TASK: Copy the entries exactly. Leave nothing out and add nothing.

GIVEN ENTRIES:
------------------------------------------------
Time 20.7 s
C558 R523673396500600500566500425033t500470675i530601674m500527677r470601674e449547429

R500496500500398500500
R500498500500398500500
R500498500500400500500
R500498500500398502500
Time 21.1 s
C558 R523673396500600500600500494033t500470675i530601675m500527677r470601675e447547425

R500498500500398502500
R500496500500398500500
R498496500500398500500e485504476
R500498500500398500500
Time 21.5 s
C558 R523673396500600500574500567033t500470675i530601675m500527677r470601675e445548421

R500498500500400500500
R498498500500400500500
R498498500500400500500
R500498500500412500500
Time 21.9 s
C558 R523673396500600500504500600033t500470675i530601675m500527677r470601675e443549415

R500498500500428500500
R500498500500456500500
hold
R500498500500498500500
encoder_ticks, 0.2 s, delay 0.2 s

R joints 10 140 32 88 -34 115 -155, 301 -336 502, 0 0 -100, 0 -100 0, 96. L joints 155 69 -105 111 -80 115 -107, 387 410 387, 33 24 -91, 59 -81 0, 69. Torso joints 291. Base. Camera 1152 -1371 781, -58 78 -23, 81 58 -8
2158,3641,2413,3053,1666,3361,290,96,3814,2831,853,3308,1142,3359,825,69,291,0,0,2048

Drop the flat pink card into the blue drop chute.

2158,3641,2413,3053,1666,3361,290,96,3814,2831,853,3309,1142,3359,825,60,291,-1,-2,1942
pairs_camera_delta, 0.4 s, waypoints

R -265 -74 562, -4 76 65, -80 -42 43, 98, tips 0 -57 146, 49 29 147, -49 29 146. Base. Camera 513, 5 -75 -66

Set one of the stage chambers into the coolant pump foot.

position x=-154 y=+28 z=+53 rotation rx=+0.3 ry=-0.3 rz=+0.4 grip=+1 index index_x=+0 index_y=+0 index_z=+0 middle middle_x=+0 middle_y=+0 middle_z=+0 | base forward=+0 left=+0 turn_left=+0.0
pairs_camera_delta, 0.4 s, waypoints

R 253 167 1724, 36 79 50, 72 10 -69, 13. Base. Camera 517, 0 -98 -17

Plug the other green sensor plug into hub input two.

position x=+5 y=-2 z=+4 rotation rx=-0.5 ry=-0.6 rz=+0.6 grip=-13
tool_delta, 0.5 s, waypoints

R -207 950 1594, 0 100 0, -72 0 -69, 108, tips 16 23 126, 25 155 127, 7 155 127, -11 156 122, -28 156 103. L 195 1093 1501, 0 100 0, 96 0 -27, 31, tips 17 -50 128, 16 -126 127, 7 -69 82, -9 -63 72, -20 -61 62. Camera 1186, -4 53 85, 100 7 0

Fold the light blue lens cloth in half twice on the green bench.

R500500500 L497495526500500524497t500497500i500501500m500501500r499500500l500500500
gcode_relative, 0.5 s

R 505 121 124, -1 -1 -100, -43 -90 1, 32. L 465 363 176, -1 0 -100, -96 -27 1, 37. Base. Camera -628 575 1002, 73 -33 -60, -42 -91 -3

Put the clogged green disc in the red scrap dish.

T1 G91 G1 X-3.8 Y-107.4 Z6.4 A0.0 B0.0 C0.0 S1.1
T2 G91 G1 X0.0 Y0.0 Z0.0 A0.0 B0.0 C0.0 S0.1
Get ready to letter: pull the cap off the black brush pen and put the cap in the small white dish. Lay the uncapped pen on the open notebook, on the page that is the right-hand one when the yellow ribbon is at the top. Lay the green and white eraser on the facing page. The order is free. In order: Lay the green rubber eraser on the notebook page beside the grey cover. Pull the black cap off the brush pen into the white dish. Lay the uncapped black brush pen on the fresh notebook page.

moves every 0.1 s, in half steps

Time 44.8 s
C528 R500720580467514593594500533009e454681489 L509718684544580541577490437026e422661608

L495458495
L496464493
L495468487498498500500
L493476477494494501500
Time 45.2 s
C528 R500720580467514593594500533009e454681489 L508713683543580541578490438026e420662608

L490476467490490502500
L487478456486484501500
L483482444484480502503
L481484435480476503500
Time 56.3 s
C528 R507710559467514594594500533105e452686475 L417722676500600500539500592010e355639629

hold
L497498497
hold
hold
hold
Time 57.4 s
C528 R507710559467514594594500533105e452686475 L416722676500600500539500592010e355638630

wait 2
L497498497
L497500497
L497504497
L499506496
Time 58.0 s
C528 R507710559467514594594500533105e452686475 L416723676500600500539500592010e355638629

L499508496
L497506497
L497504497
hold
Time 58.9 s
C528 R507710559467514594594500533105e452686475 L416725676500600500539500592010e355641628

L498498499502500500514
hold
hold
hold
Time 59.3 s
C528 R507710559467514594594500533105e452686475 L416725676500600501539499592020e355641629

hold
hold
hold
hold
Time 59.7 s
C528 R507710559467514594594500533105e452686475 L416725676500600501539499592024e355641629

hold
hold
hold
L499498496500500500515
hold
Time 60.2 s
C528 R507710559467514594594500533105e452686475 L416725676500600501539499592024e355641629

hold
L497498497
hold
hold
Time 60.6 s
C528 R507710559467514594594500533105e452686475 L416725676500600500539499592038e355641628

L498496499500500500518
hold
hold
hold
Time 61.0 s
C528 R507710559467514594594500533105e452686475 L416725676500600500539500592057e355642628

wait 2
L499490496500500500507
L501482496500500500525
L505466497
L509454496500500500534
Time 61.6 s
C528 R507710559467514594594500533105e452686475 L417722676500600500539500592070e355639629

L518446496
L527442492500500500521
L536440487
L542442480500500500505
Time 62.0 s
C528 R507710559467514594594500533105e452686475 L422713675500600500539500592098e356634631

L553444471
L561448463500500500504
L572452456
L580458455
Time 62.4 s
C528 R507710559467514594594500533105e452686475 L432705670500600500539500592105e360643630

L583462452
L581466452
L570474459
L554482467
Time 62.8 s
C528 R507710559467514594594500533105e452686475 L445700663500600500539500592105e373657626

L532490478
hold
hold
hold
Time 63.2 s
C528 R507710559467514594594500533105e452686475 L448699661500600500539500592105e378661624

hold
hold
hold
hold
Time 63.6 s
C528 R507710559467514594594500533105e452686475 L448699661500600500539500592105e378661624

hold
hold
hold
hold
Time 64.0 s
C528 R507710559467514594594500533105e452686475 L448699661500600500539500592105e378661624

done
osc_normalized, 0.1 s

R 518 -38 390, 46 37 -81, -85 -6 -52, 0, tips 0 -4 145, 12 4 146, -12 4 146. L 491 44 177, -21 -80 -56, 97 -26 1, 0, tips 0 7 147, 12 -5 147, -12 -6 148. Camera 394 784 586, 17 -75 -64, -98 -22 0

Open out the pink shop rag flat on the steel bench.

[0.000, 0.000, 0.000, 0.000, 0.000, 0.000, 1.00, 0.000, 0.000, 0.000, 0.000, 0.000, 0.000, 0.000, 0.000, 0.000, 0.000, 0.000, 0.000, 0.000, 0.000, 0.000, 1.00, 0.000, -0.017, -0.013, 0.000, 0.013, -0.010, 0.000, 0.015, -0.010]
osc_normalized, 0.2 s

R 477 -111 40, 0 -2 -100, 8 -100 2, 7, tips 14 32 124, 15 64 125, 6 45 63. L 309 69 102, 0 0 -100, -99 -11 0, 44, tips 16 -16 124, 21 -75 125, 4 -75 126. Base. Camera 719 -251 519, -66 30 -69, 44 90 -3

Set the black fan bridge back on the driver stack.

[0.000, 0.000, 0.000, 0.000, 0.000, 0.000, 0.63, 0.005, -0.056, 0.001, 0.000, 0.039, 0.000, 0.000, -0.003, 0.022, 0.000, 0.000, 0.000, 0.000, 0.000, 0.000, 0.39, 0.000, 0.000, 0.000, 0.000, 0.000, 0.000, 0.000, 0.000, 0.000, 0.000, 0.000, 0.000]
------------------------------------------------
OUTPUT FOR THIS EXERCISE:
Time 20.7 s
C558 R523673396500600500566500425033t500470675i530601674m500527677r470601674e449547429

R500496500500398500500
R500498500500398500500
R500498500500400500500
R500498500500398502500
Time 21.1 s
C558 R523673396500600500600500494033t500470675i530601675m500527677r470601675e447547425

R500498500500398502500
R500496500500398500500
R498496500500398500500e485504476
R500498500500398500500
Time 21.5 s
C558 R523673396500600500574500567033t500470675i530601675m500527677r470601675e445548421

R500498500500400500500
R498498500500400500500
R498498500500400500500
R500498500500412500500
Time 21.9 s
C558 R523673396500600500504500600033t500470675i530601675m500527677r470601675e443549415

R500498500500428500500
R500498500500456500500
hold
R500498500500498500500
encoder_ticks, 0.2 s, delay 0.2 s

R joints 10 140 32 88 -34 115 -155, 301 -336 502, 0 0 -100, 0 -100 0, 96. L joints 155 69 -105 111 -80 115 -107, 387 410 387, 33 24 -91, 59 -81 0, 69. Torso joints 291. Base. Camera 1152 -1371 781, -58 78 -23, 81 58 -8
2158,3641,2413,3053,1666,3361,290,96,3814,2831,853,3308,1142,3359,825,69,291,0,0,2048

Drop the flat pink card into the blue drop chute.

2158,3641,2413,3053,1666,3361,290,96,3814,2831,853,3309,1142,3359,825,60,291,-1,-2,1942
pairs_camera_delta, 0.4 s, waypoints

R -265 -74 562, -4 76 65, -80 -42 43, 98, tips 0 -57 146, 49 29 147, -49 29 146. Base. Camera 513, 5 -75 -66

Set one of the stage chambers into the coolant pump foot.

position x=-154 y=+28 z=+53 rotation rx=+0.3 ry=-0.3 rz=+0.4 grip=+1 index index_x=+0 index_y=+0 index_z=+0 middle middle_x=+0 middle_y=+0 middle_z=+0 | base forward=+0 left=+0 turn_left=+0.0
pairs_camera_delta, 0.4 s, waypoints

R 253 167 1724, 36 79 50, 72 10 -69, 13. Base. Camera 517, 0 -98 -17

Plug the other green sensor plug into hub input two.

position x=+5 y=-2 z=+4 rotation rx=-0.5 ry=-0.6 rz=+0.6 grip=-13
tool_delta, 0.5 s, waypoints

R -207 950 1594, 0 100 0, -72 0 -69, 108, tips 16 23 126, 25 155 127, 7 155 127, -11 156 122, -28 156 103. L 195 1093 1501, 0 100 0, 96 0 -27, 31, tips 17 -50 128, 16 -126 127, 7 -69 82, -9 -63 72, -20 -61 62. Camera 1186, -4 53 85, 100 7 0

Fold the light blue lens cloth in half twice on the green bench.

R500500500 L497495526500500524497t500497500i500501500m500501500r499500500l500500500
gcode_relative, 0.5 s

R 505 121 124, -1 -1 -100, -43 -90 1, 32. L 465 363 176, -1 0 -100, -96 -27 1, 37. Base. Camera -628 575 1002, 73 -33 -60, -42 -91 -3

Put the clogged green disc in the red scrap dish.

T1 G91 G1 X-3.8 Y-107.4 Z6.4 A0.0 B0.0 C0.0 S1.1
T2 G91 G1 X0.0 Y0.0 Z0.0 A0.0 B0.0 C0.0 S0.1
Get ready to letter: pull the cap off the black brush pen and put the cap in the small white dish. Lay the uncapped pen on the open notebook, on the page that is the right-hand one when the yellow ribbon is at the top. Lay the green and white eraser on the facing page. The order is free. In order: Lay the green rubber eraser on the notebook page beside the grey cover. Pull the black cap off the brush pen into the white dish. Lay the uncapped black brush pen on the fresh notebook page.

moves every 0.1 s, in half steps

Time 44.8 s
C528 R500720580467514593594500533009e454681489 L509718684544580541577490437026e422661608

L495458495
L496464493
L495468487498498500500
L493476477494494501500
Time 45.2 s
C528 R500720580467514593594500533009e454681489 L508713683543580541578490438026e420662608

L490476467490490502500
L487478456486484501500
L483482444484480502503
L481484435480476503500
Time 56.3 s
C528 R507710559467514594594500533105e452686475 L417722676500600500539500592010e355639629

hold
L497498497
hold
hold
hold
Time 57.4 s
C528 R507710559467514594594500533105e452686475 L416722676500600500539500592010e355638630

wait 2
L497498497
L497500497
L497504497
L499506496
Time 58.0 s
C528 R507710559467514594594500533105e452686475 L416723676500600500539500592010e355638629

L499508496
L497506497
L497504497
hold
Time 58.9 s
C528 R507710559467514594594500533105e452686475 L416725676500600500539500592010e355641628

L498498499502500500514
hold
hold
hold
Time 59.3 s
C528 R507710559467514594594500533105e452686475 L416725676500600501539499592020e355641629

hold
hold
hold
hold
Time 59.7 s
C528 R507710559467514594594500533105e452686475 L416725676500600501539499592024e355641629

hold
hold
hold
L499498496500500500515
hold
Time 60.2 s
C528 R507710559467514594594500533105e452686475 L416725676500600501539499592024e355641629

hold
L497498497
hold
hold
Time 60.6 s
C528 R507710559467514594594500533105e452686475 L416725676500600500539499592038e355641628

L498496499500500500518
hold
hold
hold
Time 61.0 s
C528 R507710559467514594594500533105e452686475 L416725676500600500539500592057e355642628

wait 2
L499490496500500500507
L501482496500500500525
L505466497
L509454496500500500534
Time 61.6 s
C528 R507710559467514594594500533105e452686475 L417722676500600500539500592070e355639629

L518446496
L527442492500500500521
L536440487
L542442480500500500505
Time 62.0 s
C528 R507710559467514594594500533105e452686475 L422713675500600500539500592098e356634631

L553444471
L561448463500500500504
L572452456
L580458455
Time 62.4 s
C528 R507710559467514594594500533105e452686475 L432705670500600500539500592105e360643630

L583462452
L581466452
L570474459
L554482467
Time 62.8 s
C528 R507710559467514594594500533105e452686475 L445700663500600500539500592105e373657626

L532490478
hold
hold
hold
Time 63.2 s
C528 R507710559467514594594500533105e452686475 L448699661500600500539500592105e378661624

hold
hold
hold
hold
Time 63.6 s
C528 R507710559467514594594500533105e452686475 L448699661500600500539500592105e378661624

hold
hold
hold
hold
Time 64.0 s
C528 R507710559467514594594500533105e452686475 L448699661500600500539500592105e378661624

done
osc_normalized, 0.1 s

R 518 -38 390, 46 37 -81, -85 -6 -52, 0, tips 0 -4 145, 12 4 146, -12 4 146. L 491 44 177, -21 -80 -56, 97 -26 1, 0, tips 0 7 147, 12 -5 147, -12 -6 148. Camera 394 784 586, 17 -75 -64, -98 -22 0

Open out the pink shop rag flat on the steel bench.

[0.000, 0.000, 0.000, 0.000, 0.000, 0.000, 1.00, 0.000, 0.000, 0.000, 0.000, 0.000, 0.000, 0.000, 0.000, 0.000, 0.000, 0.000, 0.000, 0.000, 0.000, 0.000, 1.00, 0.000, -0.017, -0.013, 0.000, 0.013, -0.010, 0.000, 0.015, -0.010]
osc_normalized, 0.2 s

R 477 -111 40, 0 -2 -100, 8 -100 2, 7, tips 14 32 124, 15 64 125, 6 45 63. L 309 69 102, 0 0 -100, -99 -11 0, 44, tips 16 -16 124, 21 -75 125, 4 -75 126. Base. Camera 719 -251 519, -66 30 -69, 44 90 -3

Set the black fan bridge back on the driver stack.

[0.000, 0.000, 0.000, 0.000, 0.000, 0.000, 0.63, 0.005, -0.056, 0.001, 0.000, 0.039, 0.000, 0.000, -0.003, 0.022, 0.000, 0.000, 0.000, 0.000, 0.000, 0.000, 0.39, 0.000, 0.000, 0.000, 0.000, 0.000, 0.000, 0.000, 0.000, 0.000, 0.000, 0.000, 0.000]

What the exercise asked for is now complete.